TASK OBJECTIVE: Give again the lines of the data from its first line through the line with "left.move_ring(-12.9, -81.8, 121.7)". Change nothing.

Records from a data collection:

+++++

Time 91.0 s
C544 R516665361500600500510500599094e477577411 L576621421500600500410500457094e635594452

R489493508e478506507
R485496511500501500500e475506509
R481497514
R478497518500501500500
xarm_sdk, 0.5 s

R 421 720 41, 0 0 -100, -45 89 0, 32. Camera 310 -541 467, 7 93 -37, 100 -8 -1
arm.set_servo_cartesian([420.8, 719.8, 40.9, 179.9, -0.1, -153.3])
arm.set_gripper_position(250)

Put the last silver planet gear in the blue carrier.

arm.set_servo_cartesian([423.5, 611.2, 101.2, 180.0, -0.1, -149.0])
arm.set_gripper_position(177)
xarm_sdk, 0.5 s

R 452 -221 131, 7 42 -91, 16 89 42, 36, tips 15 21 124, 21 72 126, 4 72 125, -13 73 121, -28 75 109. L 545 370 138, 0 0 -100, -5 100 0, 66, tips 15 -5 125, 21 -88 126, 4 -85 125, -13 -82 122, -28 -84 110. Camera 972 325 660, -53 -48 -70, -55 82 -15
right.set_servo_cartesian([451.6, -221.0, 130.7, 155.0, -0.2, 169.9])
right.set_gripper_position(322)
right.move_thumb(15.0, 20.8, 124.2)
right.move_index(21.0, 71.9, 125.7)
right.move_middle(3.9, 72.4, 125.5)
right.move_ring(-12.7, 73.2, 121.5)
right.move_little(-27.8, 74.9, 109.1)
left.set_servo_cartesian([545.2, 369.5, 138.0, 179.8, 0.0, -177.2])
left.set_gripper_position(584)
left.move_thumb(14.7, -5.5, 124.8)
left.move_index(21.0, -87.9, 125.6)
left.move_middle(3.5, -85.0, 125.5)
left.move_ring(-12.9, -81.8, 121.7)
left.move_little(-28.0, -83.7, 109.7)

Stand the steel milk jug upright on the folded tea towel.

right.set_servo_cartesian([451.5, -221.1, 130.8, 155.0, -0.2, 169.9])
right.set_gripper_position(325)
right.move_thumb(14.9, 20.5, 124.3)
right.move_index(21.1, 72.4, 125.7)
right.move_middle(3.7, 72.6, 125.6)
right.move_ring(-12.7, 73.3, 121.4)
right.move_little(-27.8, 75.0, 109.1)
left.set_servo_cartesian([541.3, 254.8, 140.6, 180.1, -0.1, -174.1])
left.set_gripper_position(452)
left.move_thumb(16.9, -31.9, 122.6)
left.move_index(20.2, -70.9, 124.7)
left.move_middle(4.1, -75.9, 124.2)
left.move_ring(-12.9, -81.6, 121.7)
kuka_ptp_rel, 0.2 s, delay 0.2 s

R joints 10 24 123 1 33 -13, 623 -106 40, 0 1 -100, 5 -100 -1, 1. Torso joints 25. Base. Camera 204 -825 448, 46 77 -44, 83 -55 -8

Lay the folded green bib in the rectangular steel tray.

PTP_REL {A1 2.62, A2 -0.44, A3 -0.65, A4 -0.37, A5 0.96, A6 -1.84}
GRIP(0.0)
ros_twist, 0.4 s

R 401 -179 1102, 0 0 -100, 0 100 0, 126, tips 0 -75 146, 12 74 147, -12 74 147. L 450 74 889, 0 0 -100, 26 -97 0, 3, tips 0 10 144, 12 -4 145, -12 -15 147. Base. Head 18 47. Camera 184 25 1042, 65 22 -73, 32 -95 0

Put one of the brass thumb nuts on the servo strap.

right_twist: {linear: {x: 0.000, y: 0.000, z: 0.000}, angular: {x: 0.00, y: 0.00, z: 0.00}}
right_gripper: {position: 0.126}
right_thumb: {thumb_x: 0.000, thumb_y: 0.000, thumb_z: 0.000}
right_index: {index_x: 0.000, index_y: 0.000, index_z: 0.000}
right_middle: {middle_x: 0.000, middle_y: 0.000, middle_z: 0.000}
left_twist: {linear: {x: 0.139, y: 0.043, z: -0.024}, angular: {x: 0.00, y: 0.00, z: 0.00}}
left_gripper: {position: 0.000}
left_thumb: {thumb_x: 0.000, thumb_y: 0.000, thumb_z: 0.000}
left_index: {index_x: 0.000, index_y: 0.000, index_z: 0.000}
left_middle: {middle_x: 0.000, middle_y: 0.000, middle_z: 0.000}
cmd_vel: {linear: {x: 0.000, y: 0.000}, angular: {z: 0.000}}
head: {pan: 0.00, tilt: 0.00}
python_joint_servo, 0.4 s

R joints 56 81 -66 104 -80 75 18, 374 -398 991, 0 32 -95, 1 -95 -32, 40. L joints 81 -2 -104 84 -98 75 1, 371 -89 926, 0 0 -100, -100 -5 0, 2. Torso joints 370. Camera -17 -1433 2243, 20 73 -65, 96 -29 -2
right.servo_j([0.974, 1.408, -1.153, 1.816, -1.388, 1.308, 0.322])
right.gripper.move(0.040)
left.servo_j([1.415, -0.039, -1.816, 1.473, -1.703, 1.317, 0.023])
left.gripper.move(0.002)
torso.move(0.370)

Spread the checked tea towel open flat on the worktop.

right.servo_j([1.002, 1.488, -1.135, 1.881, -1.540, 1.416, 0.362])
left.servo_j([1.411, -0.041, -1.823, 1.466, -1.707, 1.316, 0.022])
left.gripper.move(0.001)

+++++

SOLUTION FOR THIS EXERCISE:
Time 91.0 s
C544 R516665361500600500510500599094e477577411 L576621421500600500410500457094e635594452

R489493508e478506507
R485496511500501500500e475506509
R481497514
R478497518500501500500
xarm_sdk, 0.5 s

R 421 720 41, 0 0 -100, -45 89 0, 32. Camera 310 -541 467, 7 93 -37, 100 -8 -1
arm.set_servo_cartesian([420.8, 719.8, 40.9, 179.9, -0.1, -153.3])
arm.set_gripper_position(250)

Put the last silver planet gear in the blue carrier.

arm.set_servo_cartesian([423.5, 611.2, 101.2, 180.0, -0.1, -149.0])
arm.set_gripper_position(177)
xarm_sdk, 0.5 s

R 452 -221 131, 7 42 -91, 16 89 42, 36, tips 15 21 124, 21 72 126, 4 72 125, -13 73 121, -28 75 109. L 545 370 138, 0 0 -100, -5 100 0, 66, tips 15 -5 125, 21 -88 126, 4 -85 125, -13 -82 122, -28 -84 110. Camera 972 325 660, -53 -48 -70, -55 82 -15
right.set_servo_cartesian([451.6, -221.0, 130.7, 155.0, -0.2, 169.9])
right.set_gripper_position(322)
right.move_thumb(15.0, 20.8, 124.2)
right.move_index(21.0, 71.9, 125.7)
right.move_middle(3.9, 72.4, 125.5)
right.move_ring(-12.7, 73.2, 121.5)
right.move_little(-27.8, 74.9, 109.1)
left.set_servo_cartesian([545.2, 369.5, 138.0, 179.8, 0.0, -177.2])
left.set_gripper_position(584)
left.move_thumb(14.7, -5.5, 124.8)
left.move_index(21.0, -87.9, 125.6)
left.move_middle(3.5, -85.0, 125.5)
left.move_ring(-12.9, -81.8, 121.7)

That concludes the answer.